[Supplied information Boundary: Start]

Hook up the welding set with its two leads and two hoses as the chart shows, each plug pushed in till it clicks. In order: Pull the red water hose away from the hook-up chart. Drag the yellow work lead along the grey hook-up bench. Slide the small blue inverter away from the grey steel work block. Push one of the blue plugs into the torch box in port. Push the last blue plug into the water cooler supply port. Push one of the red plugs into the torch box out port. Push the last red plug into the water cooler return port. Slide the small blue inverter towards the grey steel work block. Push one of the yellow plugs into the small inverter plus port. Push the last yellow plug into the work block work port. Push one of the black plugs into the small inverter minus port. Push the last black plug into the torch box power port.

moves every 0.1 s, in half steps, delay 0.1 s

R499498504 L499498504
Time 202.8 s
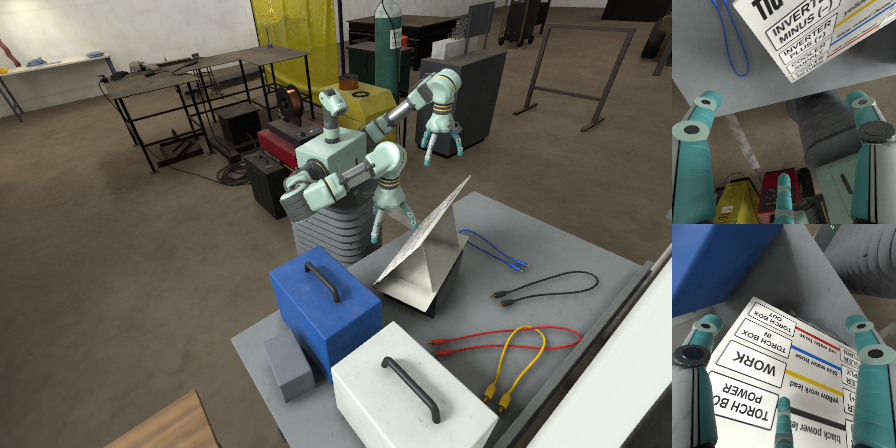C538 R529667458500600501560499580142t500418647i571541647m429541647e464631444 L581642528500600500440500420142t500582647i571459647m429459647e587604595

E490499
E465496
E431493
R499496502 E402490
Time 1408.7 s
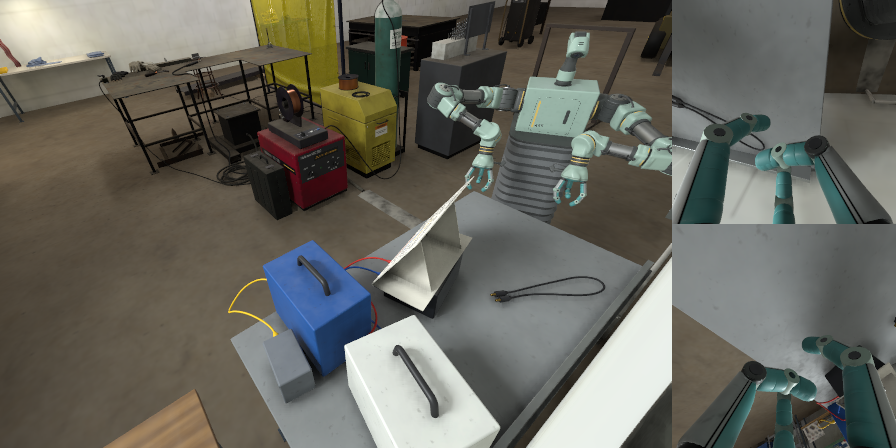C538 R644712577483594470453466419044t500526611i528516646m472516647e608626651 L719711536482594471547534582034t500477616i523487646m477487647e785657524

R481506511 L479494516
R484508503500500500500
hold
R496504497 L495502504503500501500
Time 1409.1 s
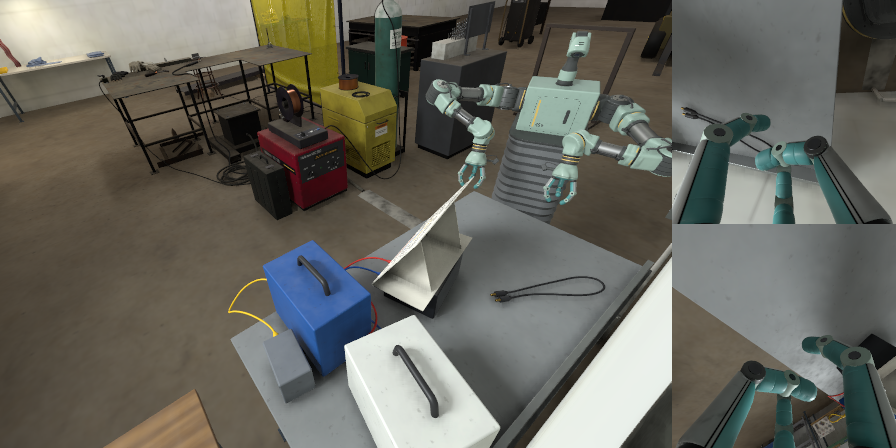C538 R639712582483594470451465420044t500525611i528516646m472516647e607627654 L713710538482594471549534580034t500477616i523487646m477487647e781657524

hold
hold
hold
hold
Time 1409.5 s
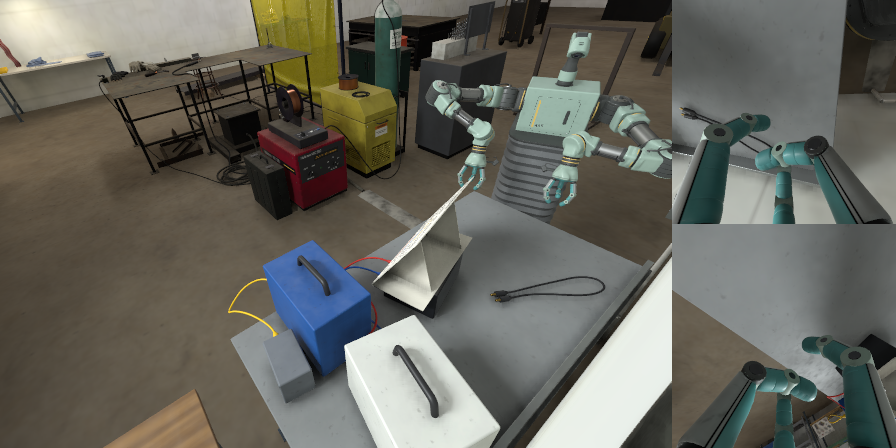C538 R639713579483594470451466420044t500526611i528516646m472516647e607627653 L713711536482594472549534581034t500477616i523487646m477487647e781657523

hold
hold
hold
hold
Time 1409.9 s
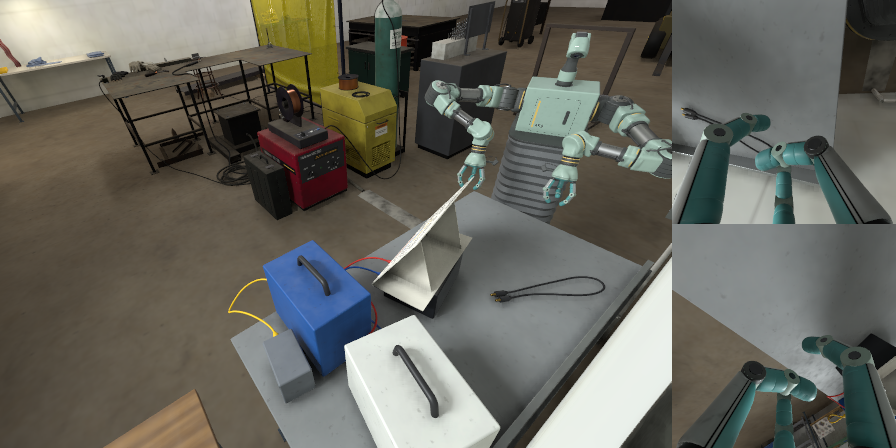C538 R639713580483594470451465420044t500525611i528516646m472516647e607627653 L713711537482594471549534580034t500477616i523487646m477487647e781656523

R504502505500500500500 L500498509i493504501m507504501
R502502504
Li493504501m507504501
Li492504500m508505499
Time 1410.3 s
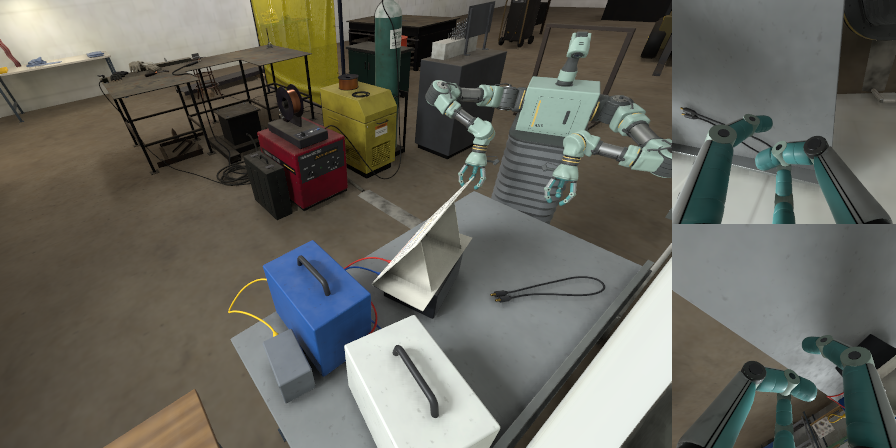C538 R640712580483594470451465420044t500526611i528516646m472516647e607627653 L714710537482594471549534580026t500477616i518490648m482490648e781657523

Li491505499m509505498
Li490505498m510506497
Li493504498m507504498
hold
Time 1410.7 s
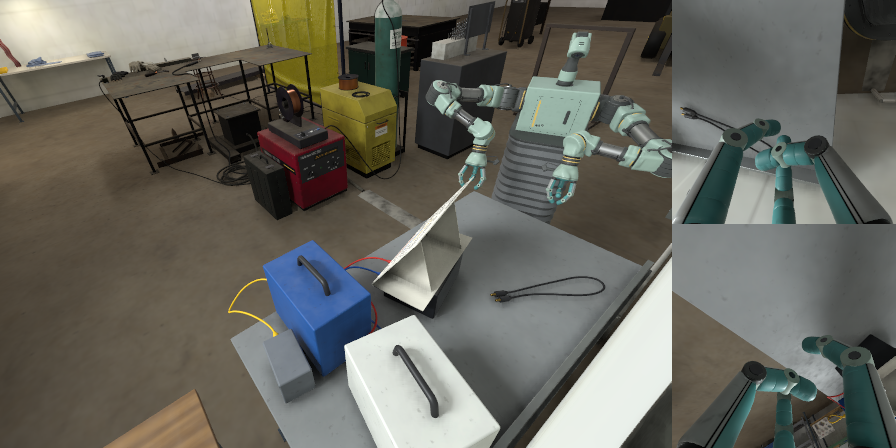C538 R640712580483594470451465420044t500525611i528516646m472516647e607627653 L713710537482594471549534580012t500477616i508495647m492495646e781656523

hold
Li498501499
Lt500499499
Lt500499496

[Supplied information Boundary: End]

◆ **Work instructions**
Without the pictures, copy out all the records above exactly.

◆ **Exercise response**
Hook up the welding set with its two leads and two hoses as the chart shows, each plug pushed in till it clicks. In order: Pull the red water hose away from the hook-up chart. Drag the yellow work lead along the grey hook-up bench. Slide the small blue inverter away from the grey steel work block. Push one of the blue plugs into the torch box in port. Push the last blue plug into the water cooler supply port. Push one of the red plugs into the torch box out port. Push the last red plug into the water cooler return port. Slide the small blue inverter towards the grey steel work block. Push one of the yellow plugs into the small inverter plus port. Push the last yellow plug into the work block work port. Push one of the black plugs into the small inverter minus port. Push the last black plug into the torch box power port.

moves every 0.1 s, in half steps, delay 0.1 s

R499498504 L499498504
Time 202.8 s
C538 R529667458500600501560499580142t500418647i571541647m429541647e464631444 L581642528500600500440500420142t500582647i571459647m429459647e587604595

E490499
E465496
E431493
R499496502 E402490
Time 1408.7 s
C538 R644712577483594470453466419044t500526611i528516646m472516647e608626651 L719711536482594471547534582034t500477616i523487646m477487647e785657524

R481506511 L479494516
R484508503500500500500
hold
R496504497 L495502504503500501500
Time 1409.1 s
C538 R639712582483594470451465420044t500525611i528516646m472516647e607627654 L713710538482594471549534580034t500477616i523487646m477487647e781657524

hold
hold
hold
hold
Time 1409.5 s
C538 R639713579483594470451466420044t500526611i528516646m472516647e607627653 L713711536482594472549534581034t500477616i523487646m477487647e781657523

hold
hold
hold
hold
Time 1409.9 s
C538 R639713580483594470451465420044t500525611i528516646m472516647e607627653 L713711537482594471549534580034t500477616i523487646m477487647e781656523

R504502505500500500500 L500498509i493504501m507504501
R502502504
Li493504501m507504501
Li492504500m508505499
Time 1410.3 s
C538 R640712580483594470451465420044t500526611i528516646m472516647e607627653 L714710537482594471549534580026t500477616i518490648m482490648e781657523

Li491505499m509505498
Li490505498m510506497
Li493504498m507504498
hold
Time 1410.7 s
C538 R640712580483594470451465420044t500525611i528516646m472516647e607627653 L713710537482594471549534580012t500477616i508495647m492495646e781656523

hold
Li498501499
Lt500499499
Lt500499496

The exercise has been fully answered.